Well, it has actually quite interesting margins. So it's obviously like not telco margins, but it's better than IT. But we don't, I mean, obviously, we don't want to take any pricing risk or trading risk on the energy side, which is really not our business. So in that case, margins are limited because we are basically in a reselling context. But it is still, I would say, worthwhile doing. especially if you have a huge customer base, which we will have after the merger, which allows you quite substantial upselling possibilities.
Great, thank you.
Next question.
Hi there, this is Ajay Soni from David Morgan. I wanted to ask you around the Swiss retail margins. You mentioned you're investing more in sales and marketing. obviously avoid being more proportional with pricing. Your Swiss retail margins have improved year over year. So what's kind of offset that increase in your sales and marketing? And then secondly, just on Italian business, obviously it's quite difficult on the retail side for you guys, but what are you seeing in terms of competitive dynamics? Is there any ease up on the pressure there? Any further details would be useful. Thank you.

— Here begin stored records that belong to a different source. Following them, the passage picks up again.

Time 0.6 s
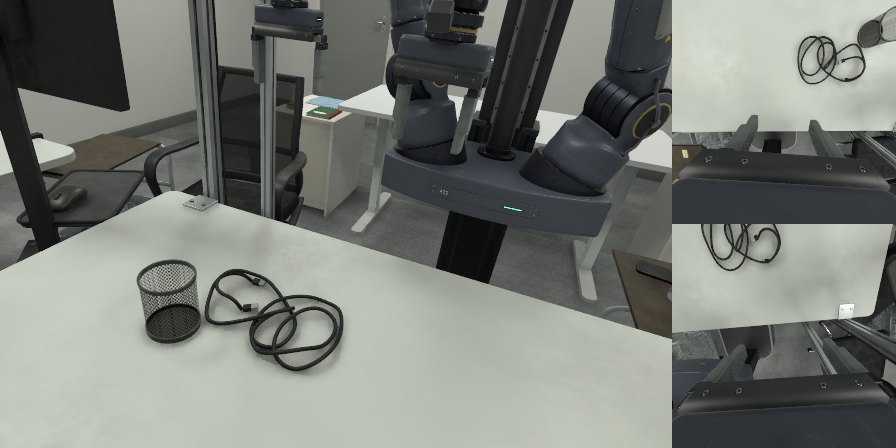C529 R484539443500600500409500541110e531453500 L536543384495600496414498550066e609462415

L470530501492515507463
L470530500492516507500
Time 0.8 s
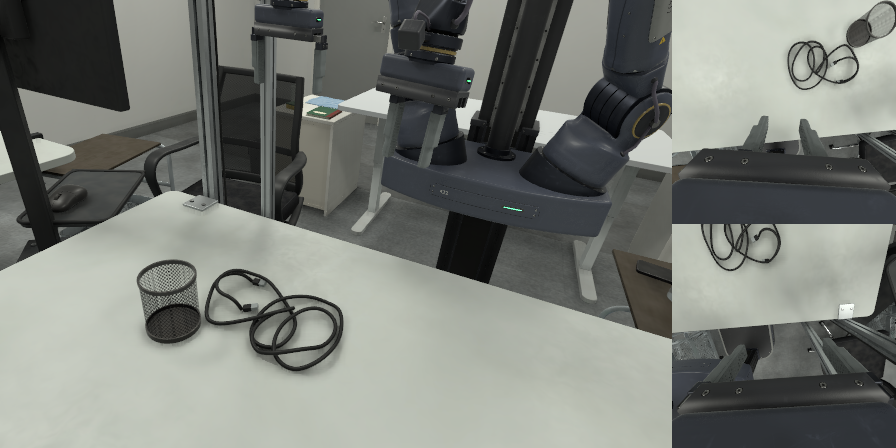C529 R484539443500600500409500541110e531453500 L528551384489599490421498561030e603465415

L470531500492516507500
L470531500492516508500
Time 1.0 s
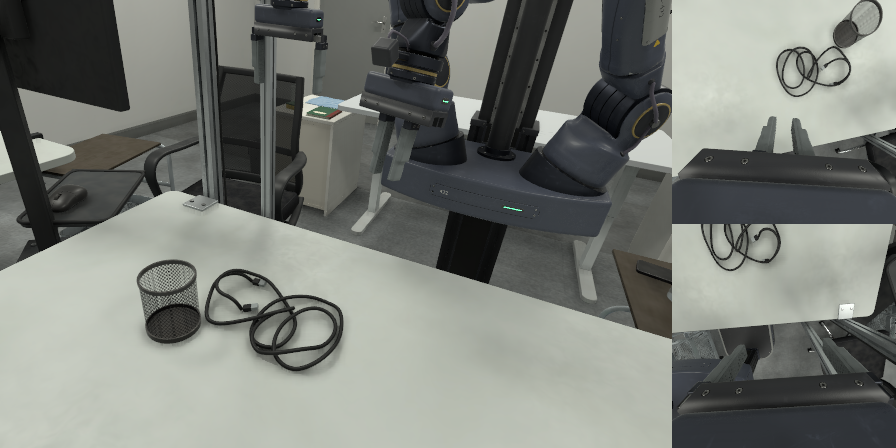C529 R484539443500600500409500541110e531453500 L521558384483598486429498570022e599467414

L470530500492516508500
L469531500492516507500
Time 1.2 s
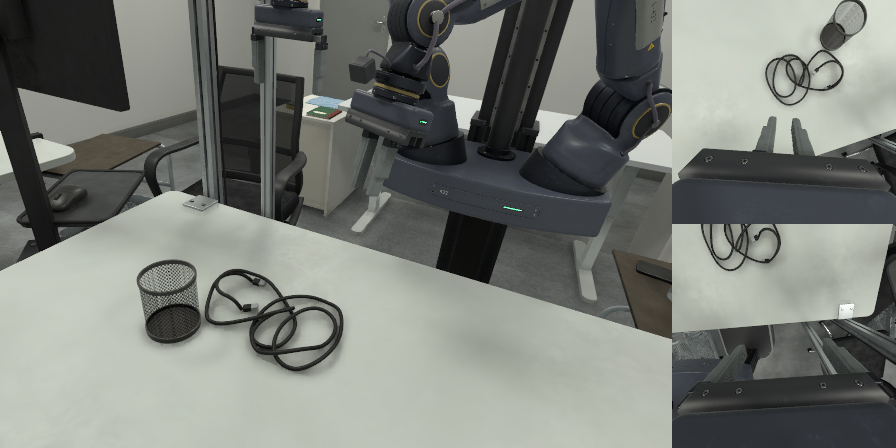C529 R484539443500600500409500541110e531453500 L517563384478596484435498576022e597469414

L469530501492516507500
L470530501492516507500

AJ, I must admit I'm a bit at a loss with regard to your first question. Obviously, we managed by and large to keep EBITDA on the B2C side in Switzerland stable despite the service revenue decline. But maybe you can kindly rephrase your question. I think we all didn't quite get it.
Yeah, so I'm actually agreeing to that. You've managed to kind of maintain the margin, I think, but you've also said that you are investing more in sales and marketing, which would naturally increase your costs. So what I'm asking is what else have you done within the business to offset that increase in cost within your sales and marketing?
Maybe I'll start and then Christopher. I think we did not say that we increased marketing spend or anything like that. So that's not our plan. So if you go there, that's not what we meant. What we do mean is that we increase our sales orientation in our organization across all channels. But that does not necessarily mean increasing marketing spend. That's not the plan.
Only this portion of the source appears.